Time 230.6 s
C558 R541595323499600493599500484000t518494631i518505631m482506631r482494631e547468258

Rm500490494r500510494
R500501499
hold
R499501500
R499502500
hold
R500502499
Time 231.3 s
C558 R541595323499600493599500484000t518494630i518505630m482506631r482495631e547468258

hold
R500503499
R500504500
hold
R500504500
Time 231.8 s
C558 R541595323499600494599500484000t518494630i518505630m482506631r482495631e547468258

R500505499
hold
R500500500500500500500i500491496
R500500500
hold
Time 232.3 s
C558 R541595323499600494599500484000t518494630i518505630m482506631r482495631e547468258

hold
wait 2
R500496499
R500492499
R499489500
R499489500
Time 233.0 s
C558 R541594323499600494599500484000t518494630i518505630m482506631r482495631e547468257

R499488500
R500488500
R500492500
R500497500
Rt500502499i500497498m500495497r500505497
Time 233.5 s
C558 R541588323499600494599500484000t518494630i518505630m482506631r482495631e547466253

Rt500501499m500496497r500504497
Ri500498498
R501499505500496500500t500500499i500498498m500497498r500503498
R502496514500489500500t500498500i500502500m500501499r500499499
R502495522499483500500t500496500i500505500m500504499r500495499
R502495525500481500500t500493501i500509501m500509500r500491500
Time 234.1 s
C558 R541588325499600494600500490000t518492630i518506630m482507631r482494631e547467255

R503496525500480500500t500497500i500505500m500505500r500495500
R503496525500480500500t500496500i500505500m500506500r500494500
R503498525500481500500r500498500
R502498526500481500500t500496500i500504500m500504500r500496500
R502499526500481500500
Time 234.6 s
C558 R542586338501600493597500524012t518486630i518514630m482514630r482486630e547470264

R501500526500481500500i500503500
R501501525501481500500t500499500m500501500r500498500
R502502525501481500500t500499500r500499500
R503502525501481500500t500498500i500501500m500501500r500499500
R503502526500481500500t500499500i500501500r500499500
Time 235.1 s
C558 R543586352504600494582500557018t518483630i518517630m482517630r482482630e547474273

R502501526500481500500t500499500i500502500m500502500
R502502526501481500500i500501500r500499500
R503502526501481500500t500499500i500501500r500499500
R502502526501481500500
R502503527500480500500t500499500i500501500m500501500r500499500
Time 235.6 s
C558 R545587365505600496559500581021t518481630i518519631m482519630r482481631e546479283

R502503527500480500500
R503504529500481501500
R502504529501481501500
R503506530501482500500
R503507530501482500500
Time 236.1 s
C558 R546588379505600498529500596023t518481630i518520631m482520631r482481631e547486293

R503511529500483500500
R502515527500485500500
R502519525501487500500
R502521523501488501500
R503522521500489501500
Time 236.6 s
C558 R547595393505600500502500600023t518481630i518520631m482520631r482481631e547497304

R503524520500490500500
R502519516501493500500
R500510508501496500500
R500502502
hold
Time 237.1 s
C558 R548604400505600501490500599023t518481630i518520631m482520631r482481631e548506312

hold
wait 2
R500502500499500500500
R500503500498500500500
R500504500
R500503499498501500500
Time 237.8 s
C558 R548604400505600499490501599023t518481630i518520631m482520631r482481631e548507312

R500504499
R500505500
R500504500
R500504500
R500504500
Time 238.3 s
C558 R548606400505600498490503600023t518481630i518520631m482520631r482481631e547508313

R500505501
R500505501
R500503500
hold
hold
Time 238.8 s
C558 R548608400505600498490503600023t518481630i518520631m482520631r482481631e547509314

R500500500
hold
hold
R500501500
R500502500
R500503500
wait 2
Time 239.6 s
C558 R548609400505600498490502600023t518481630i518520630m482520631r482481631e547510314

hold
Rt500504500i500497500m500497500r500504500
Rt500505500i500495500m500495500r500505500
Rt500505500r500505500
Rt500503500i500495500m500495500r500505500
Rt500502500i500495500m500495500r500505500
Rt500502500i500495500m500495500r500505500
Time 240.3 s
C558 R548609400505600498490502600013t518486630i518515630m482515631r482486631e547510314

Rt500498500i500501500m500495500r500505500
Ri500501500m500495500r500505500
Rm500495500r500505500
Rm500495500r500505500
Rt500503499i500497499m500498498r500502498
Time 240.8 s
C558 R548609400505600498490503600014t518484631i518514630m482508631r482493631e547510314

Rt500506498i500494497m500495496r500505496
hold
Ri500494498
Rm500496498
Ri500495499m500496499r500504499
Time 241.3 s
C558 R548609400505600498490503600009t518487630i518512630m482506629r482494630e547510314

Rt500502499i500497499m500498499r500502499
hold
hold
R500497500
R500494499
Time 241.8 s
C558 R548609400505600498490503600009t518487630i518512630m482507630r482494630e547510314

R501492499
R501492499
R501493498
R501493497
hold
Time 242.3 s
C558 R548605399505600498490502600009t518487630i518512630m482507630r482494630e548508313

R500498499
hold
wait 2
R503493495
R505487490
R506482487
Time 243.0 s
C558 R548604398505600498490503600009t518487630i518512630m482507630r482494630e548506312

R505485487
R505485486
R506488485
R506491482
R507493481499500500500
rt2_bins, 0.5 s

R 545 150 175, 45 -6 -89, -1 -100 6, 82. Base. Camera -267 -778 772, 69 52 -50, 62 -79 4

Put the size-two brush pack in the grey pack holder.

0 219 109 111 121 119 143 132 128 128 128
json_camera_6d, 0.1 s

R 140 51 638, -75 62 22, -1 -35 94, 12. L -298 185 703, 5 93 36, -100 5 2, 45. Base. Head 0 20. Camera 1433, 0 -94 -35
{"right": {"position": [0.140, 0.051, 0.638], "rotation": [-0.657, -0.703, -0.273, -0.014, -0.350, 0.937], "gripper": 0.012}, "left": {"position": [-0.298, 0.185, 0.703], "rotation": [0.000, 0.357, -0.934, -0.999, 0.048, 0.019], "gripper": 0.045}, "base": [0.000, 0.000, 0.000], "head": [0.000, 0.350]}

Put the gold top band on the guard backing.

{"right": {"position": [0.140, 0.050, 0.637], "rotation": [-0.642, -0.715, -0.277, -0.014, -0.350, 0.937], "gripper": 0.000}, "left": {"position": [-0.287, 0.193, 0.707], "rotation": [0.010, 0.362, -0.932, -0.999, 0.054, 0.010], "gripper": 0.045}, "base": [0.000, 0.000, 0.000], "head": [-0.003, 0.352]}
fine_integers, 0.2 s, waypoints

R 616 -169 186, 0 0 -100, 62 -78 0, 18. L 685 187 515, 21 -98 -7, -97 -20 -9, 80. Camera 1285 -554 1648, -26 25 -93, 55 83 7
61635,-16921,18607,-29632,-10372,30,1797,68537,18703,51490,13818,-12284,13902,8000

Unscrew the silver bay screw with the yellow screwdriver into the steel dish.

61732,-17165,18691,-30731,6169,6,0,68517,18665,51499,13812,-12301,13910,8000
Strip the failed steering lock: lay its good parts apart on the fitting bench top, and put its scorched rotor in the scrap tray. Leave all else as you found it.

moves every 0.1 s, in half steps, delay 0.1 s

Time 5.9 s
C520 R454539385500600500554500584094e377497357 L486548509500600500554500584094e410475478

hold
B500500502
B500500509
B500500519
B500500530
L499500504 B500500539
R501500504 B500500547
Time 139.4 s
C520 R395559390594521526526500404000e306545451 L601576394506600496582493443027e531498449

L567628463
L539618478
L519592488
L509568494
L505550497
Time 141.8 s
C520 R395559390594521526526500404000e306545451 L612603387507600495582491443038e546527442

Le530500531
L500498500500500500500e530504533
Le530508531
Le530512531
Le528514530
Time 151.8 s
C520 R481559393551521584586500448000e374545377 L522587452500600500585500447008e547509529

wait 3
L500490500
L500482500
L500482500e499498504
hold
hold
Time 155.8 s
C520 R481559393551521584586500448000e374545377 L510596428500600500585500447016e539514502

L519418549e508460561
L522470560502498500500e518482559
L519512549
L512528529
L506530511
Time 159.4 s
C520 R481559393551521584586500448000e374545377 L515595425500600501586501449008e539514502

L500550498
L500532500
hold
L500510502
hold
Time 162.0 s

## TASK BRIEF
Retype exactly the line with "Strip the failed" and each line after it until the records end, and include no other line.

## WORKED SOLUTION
Strip the failed steering lock: lay its good parts apart on the fitting bench top, and put its scorched rotor in the scrap tray. Leave all else as you found it.

moves every 0.1 s, in half steps, delay 0.1 s

Time 5.9 s
C520 R454539385500600500554500584094e377497357 L486548509500600500554500584094e410475478

hold
B500500502
B500500509
B500500519
B500500530
L499500504 B500500539
R501500504 B500500547
Time 139.4 s
C520 R395559390594521526526500404000e306545451 L601576394506600496582493443027e531498449

L567628463
L539618478
L519592488
L509568494
L505550497
Time 141.8 s
C520 R395559390594521526526500404000e306545451 L612603387507600495582491443038e546527442

Le530500531
L500498500500500500500e530504533
Le530508531
Le530512531
Le528514530
Time 151.8 s
C520 R481559393551521584586500448000e374545377 L522587452500600500585500447008e547509529

wait 3
L500490500
L500482500
L500482500e499498504
hold
hold
Time 155.8 s
C520 R481559393551521584586500448000e374545377 L510596428500600500585500447016e539514502

L519418549e508460561
L522470560502498500500e518482559
L519512549
L512528529
L506530511
Time 159.4 s
C520 R481559393551521584586500448000e374545377 L515595425500600501586501449008e539514502

L500550498
L500532500
hold
L500510502
hold
Time 162.0 s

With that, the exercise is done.